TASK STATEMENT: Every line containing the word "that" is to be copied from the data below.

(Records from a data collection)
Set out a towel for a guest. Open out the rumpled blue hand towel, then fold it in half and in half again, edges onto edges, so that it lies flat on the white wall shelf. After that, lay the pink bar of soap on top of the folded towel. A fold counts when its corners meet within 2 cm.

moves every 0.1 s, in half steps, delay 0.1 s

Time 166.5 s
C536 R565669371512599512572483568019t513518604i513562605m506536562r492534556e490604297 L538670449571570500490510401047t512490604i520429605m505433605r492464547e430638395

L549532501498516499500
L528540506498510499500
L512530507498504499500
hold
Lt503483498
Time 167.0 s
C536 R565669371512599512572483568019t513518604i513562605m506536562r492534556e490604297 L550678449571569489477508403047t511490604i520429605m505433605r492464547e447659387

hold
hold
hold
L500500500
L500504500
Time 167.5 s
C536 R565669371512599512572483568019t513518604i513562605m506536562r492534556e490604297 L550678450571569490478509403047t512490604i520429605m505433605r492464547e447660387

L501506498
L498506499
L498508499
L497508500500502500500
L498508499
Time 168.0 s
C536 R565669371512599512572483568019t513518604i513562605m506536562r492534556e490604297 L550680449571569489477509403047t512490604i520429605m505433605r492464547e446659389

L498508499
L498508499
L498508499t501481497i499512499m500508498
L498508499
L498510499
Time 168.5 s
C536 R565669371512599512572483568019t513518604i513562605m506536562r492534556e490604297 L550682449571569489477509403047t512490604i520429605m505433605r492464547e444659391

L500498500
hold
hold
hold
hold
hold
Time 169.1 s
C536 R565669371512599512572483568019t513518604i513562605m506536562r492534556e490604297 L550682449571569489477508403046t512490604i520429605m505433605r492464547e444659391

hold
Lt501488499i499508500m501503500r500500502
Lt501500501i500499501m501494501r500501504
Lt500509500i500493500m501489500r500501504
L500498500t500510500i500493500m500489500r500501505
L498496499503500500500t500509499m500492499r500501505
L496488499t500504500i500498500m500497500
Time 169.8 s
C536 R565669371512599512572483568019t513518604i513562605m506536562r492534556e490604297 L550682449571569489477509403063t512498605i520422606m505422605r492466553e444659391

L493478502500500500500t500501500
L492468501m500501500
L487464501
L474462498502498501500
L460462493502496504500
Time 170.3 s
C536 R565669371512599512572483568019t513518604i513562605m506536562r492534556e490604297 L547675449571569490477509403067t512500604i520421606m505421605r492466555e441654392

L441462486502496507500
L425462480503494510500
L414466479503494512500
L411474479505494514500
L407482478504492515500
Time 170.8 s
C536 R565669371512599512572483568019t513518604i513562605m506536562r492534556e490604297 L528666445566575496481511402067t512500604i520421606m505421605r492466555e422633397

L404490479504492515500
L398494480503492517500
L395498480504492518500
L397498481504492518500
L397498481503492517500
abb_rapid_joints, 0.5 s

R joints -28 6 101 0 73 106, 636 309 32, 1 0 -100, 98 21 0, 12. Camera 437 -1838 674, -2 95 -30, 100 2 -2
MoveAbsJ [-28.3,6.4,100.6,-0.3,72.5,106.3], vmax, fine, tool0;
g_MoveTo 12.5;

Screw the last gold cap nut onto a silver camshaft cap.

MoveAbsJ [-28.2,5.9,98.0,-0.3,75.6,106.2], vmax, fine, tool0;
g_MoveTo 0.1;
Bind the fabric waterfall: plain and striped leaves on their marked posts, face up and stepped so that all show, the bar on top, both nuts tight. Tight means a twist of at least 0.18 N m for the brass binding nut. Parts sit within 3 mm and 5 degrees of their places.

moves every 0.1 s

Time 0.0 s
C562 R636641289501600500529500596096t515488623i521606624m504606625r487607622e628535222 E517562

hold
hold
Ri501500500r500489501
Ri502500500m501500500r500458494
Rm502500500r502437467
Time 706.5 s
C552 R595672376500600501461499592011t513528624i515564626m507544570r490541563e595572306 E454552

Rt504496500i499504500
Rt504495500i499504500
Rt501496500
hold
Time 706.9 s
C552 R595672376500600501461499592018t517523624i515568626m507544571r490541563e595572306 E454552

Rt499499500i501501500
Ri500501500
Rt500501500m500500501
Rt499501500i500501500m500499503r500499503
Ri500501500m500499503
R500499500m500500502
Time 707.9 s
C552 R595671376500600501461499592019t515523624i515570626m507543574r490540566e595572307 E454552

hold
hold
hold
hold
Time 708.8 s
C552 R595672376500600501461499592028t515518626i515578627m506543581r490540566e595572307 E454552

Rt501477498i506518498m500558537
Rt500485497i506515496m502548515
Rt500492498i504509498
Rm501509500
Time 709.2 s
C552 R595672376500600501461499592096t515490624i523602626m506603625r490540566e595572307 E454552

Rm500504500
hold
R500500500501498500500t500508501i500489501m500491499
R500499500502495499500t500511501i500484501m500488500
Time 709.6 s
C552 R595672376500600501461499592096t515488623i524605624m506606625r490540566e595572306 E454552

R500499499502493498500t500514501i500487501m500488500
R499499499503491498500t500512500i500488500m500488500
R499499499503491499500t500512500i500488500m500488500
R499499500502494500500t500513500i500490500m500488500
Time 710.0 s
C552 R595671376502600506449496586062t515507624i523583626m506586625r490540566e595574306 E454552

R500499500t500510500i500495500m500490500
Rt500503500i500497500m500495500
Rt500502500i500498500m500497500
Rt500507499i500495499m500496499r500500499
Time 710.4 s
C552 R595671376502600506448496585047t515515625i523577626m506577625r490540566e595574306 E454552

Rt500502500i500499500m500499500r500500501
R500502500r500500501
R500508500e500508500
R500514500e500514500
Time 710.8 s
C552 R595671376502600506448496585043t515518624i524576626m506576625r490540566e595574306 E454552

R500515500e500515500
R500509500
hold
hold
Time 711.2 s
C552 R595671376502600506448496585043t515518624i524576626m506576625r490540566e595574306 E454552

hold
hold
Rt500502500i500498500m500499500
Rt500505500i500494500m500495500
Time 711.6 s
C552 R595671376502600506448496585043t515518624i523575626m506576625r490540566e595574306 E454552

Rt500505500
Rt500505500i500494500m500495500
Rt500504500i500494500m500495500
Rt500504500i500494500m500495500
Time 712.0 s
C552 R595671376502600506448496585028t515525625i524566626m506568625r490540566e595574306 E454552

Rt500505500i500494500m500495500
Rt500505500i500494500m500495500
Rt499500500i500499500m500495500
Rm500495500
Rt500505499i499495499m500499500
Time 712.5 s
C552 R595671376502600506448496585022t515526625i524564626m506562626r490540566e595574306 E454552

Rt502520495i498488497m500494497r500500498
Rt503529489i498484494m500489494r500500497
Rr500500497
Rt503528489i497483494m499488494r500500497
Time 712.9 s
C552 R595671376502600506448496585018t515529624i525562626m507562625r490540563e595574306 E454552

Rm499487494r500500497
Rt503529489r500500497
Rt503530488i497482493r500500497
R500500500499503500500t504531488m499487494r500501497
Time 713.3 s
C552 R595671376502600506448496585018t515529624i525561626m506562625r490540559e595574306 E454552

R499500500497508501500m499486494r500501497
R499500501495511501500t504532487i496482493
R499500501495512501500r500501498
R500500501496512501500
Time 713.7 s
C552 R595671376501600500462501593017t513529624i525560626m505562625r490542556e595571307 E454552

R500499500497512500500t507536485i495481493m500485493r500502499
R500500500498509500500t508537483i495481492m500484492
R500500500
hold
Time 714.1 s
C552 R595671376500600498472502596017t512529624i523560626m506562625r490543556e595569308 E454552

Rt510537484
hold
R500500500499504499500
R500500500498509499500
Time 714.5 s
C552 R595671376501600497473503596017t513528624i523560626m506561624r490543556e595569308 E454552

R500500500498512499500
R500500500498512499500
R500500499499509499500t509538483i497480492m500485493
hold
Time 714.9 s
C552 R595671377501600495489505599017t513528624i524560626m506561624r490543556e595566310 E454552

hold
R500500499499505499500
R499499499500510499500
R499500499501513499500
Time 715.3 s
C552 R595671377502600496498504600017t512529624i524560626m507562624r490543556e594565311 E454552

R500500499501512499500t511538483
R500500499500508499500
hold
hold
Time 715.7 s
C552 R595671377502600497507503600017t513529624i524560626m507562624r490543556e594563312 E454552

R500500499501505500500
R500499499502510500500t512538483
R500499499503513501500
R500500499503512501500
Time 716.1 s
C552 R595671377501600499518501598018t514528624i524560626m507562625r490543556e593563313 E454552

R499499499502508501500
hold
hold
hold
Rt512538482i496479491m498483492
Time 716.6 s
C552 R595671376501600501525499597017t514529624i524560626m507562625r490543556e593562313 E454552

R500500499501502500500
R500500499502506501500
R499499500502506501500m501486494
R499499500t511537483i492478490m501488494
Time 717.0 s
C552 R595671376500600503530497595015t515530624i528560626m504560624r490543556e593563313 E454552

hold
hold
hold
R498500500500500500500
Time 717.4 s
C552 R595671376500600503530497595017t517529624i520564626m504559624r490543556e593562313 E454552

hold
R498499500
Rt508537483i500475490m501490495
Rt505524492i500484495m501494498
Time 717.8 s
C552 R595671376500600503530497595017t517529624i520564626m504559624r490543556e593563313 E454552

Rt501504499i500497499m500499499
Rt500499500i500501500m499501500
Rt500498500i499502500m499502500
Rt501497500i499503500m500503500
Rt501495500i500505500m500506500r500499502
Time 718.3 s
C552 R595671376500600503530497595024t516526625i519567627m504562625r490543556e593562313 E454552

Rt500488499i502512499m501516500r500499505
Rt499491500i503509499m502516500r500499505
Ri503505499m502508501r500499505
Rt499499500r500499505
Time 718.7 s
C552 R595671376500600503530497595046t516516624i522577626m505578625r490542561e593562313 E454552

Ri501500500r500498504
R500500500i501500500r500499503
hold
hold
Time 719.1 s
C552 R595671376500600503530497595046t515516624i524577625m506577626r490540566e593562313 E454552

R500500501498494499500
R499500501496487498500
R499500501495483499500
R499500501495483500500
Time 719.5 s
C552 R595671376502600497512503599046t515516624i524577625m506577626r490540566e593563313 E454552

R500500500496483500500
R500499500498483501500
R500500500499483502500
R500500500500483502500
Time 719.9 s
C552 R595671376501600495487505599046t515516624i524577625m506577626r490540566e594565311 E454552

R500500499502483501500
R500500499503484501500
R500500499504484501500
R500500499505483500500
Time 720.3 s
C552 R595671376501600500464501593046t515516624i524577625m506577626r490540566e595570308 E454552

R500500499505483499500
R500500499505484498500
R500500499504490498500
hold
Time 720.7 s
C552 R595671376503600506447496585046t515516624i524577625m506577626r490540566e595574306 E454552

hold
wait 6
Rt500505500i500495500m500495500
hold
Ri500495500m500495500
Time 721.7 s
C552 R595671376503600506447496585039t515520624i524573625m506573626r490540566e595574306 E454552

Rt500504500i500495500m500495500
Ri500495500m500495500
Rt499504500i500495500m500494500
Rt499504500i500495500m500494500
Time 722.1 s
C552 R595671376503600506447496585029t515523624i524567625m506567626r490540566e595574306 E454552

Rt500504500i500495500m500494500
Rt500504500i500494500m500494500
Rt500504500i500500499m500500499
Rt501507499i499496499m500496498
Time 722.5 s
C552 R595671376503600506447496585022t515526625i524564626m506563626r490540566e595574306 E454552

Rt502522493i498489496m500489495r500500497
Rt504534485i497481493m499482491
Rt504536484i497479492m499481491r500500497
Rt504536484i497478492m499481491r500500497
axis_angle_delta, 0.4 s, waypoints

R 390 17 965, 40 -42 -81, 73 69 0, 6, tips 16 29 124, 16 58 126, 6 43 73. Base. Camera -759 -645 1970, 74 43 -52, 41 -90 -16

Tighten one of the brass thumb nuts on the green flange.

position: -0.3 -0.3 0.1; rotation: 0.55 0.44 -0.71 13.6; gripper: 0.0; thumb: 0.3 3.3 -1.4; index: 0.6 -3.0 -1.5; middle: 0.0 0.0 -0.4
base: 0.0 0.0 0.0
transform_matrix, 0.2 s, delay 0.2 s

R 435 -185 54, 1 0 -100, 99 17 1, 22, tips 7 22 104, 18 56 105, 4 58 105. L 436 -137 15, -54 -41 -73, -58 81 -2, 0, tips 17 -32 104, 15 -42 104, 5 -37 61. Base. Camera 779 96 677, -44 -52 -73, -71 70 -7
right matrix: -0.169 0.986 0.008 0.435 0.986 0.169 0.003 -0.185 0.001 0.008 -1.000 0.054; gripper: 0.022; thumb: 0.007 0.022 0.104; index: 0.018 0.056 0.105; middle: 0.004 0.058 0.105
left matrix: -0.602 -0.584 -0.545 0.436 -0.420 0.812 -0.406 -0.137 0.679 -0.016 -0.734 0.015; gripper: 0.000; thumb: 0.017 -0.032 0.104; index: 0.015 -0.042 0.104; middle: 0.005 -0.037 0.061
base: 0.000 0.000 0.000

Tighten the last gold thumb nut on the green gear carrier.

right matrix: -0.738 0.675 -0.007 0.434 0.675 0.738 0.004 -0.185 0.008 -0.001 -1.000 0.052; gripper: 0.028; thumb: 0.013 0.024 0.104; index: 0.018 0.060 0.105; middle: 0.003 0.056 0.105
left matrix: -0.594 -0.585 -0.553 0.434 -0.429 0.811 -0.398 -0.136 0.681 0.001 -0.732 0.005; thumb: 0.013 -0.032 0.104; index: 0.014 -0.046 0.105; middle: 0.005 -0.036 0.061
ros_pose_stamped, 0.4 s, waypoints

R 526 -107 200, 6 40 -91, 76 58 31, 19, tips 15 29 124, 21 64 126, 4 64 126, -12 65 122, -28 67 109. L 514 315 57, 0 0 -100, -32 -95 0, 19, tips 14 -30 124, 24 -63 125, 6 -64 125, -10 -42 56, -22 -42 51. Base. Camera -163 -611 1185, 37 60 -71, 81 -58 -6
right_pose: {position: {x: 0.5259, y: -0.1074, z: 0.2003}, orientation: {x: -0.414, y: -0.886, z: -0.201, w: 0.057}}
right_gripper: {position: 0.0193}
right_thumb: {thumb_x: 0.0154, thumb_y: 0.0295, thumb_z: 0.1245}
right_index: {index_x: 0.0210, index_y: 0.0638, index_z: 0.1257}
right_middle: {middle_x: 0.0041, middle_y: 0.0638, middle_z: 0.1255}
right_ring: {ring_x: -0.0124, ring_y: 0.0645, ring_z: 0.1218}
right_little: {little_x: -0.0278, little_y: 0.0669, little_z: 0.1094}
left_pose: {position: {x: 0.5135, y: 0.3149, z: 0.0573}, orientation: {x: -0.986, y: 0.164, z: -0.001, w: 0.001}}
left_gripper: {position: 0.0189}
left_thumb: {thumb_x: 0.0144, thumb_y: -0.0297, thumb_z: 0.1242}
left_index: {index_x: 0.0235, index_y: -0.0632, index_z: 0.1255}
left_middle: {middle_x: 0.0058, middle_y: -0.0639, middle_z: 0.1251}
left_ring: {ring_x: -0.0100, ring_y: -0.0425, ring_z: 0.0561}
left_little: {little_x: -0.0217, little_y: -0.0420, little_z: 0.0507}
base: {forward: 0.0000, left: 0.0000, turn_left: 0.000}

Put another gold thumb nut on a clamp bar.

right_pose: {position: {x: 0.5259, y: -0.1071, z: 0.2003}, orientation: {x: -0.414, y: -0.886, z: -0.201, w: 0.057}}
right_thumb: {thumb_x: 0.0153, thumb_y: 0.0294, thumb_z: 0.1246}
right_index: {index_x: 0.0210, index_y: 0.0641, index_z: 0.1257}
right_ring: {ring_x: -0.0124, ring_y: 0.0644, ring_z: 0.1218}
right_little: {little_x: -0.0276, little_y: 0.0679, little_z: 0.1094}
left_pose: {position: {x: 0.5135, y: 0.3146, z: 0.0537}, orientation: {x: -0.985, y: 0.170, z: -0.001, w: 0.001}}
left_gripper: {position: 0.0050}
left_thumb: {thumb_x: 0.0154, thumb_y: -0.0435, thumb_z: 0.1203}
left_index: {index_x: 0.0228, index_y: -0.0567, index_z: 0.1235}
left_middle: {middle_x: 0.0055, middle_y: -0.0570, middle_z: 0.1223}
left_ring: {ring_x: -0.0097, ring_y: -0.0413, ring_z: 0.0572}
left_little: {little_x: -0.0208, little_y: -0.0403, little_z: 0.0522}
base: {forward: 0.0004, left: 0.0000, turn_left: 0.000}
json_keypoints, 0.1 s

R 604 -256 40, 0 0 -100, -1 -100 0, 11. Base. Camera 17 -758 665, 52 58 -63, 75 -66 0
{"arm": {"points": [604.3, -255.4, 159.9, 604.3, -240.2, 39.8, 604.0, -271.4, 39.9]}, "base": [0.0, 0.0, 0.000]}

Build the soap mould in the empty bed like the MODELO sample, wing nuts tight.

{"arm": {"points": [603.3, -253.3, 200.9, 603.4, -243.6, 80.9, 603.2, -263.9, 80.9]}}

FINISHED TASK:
Set out a towel for a guest. Open out the rumpled blue hand towel, then fold it in half and in half again, edges onto edges, so that it lies flat on the white wall shelf. After that, lay the pink bar of soap on top of the folded towel. A fold counts when its corners meet within 2 cm.
Bind the fabric waterfall: plain and striped leaves on their marked posts, face up and stepped so that all show, the bar on top, both nuts tight. Tight means a twist of at least 0.18 N m for the brass binding nut. Parts sit within 3 mm and 5 degrees of their places.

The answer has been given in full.